Bien reconnaître le type de sol de son jardin

Calcaire, argileux, humifère, sableux, tourbeux ou encore siliceux, le sol peut revêtir des natures variées. Et c'est en déterminant sa nature que vous pourrez laisser s'épanouir vos végétaux. Voici comment savoir de quoi votre terre de jardin est composée.

Bien reconnaître le type de sol de son jardin
© Bouvier Sandrine/123RF

Pourquoi faut-il bien connaître son sol ?

Connaître le type de sol de son jardin, de son verger ou de son potager permet non seulement de préserver les terres, qui recevront les meilleurs soins, mais aussi de placer les bons végétaux. D'un type de sol à l'autre, les conditions de culture diffèrent et obligent à varier les plants. La rotation des cultures est, en soi, un concept fort intéressant.

Qui dit type de sols, dit nature de la terre. Et à ce niveau, la diversité est au rendez-vous puisque vous avez des sols calcaires, des sols argileux, des sols humifères, des sols sableux, des sols tourbeux ou encore, des sols siliceux. Et ce sont précisément les éléments qui constituent vos sols qu'il vous faut analyser au départ : remarquez-vous la présence de sable, d'argile, d'humus ou de calcaire ? Un premier indice pratique mais qui ne suffit pas car un sol ne se résume pas à cela.

De plus, votre terre ne sera jamais uniquement argileuse mais plutôt à dominante argileuse tout comme elle ne sera jamais tourbeuse mais à dominante tourbeuse etc. La présence de sable ou de calcaire peut tout à fait, même en minorité, être possible. Telle une recette de cuisine, vous devez donc ajuster vos cultures au végétal près au gré de la nature de vos sols : un savant dosage en somme !

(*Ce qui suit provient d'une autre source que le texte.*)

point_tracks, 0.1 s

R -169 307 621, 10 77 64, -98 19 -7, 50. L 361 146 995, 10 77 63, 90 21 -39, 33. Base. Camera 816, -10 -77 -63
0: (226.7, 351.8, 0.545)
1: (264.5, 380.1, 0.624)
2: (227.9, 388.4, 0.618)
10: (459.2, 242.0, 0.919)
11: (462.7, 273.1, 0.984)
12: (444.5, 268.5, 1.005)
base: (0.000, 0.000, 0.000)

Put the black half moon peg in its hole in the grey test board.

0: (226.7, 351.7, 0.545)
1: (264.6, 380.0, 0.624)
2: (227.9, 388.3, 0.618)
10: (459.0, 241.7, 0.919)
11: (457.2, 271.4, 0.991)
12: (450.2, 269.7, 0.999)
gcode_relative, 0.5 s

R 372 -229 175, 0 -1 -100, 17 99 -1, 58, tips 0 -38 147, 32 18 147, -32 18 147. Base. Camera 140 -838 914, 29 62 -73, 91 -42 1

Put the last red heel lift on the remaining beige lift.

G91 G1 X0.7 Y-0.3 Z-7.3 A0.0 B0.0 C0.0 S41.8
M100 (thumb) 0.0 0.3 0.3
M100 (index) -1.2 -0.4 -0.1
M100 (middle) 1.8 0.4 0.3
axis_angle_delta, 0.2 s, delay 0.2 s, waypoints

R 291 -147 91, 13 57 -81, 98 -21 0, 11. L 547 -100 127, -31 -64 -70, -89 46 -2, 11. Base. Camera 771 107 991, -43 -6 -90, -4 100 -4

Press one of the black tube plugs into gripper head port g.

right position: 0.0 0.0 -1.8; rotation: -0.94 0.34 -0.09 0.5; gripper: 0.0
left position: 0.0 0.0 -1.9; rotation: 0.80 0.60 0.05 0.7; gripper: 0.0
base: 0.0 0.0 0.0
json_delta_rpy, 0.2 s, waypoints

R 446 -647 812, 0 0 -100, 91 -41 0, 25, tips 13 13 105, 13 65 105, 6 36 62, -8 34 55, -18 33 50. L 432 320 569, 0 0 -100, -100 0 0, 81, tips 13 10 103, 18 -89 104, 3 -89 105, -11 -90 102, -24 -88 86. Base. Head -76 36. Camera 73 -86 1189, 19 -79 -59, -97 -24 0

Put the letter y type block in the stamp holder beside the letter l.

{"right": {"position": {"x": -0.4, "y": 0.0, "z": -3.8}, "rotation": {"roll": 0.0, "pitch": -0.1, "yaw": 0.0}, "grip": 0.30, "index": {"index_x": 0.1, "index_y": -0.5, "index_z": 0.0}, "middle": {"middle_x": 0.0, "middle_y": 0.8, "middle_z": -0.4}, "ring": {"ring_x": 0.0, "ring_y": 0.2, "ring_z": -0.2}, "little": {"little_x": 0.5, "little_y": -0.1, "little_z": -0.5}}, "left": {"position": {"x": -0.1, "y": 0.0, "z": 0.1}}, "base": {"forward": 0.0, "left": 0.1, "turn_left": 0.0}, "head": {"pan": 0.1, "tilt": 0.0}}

Bon à savoir : la confusion est courante entre l'apport d'engrais et l'amendement d'un sol. Chacune de ces étapes d'entretien des sols est bénéfique, voire indispensable, mais elles n'ont pas le même objectif. Alors que les engrais vont enrichir le sol en nutriments essentiels à la croissance des plantes, généralement à la reprise de la croissance végétative, les amendements n'enrichissent pas le sol mais ses aptitudes chimiques et physiques qui permettent de produire de l'humus. Il s'agit d'une des couches superficielles du sol riches en précieuses matières organiques.

Le pH du sol, élément-clé

Le pH - potentiel hydrogène - est un élément tout aussi important que l'humus. En effet, cet indicateur mesure la quantité d'hydrogène présente, ce qui peut vous aider à déterminer si vos sols sont neutres, plus ou moins acides ou plus ou moins alcalins. L'échelle de mesure va de 0 à 14 unités. 0 est l'unité indiquant le plus fort taux d'acidité (et peu de bases) et 14, la plus forte concentration en alcalins (très peu acide et forte teneur en bases). Un pH est qualifié d'acide quand son résultat passe sous la barre du 7. Au contraire, dès qu'il atteint 7, le pH devient neutre, c'est-à-dire autant d'acidité que d'alcalinité. A chaque type sol, le bon équilibre du pH, essentiel à l'épanouissement des plantes.

Sol calcaire

Parmi les types de sol, il y a le sol dit calcaire. On estime son pH entre 9 et 14. Drainant, le sol calcaire reste simple à exploiter et à vivre pour les plantes qui échappent aux racines imbibées d'eau. Mais ce drainage naturel a tendance à appauvrir les nutriments essentiels, ce qui modifie les paramètres du sol et du pH.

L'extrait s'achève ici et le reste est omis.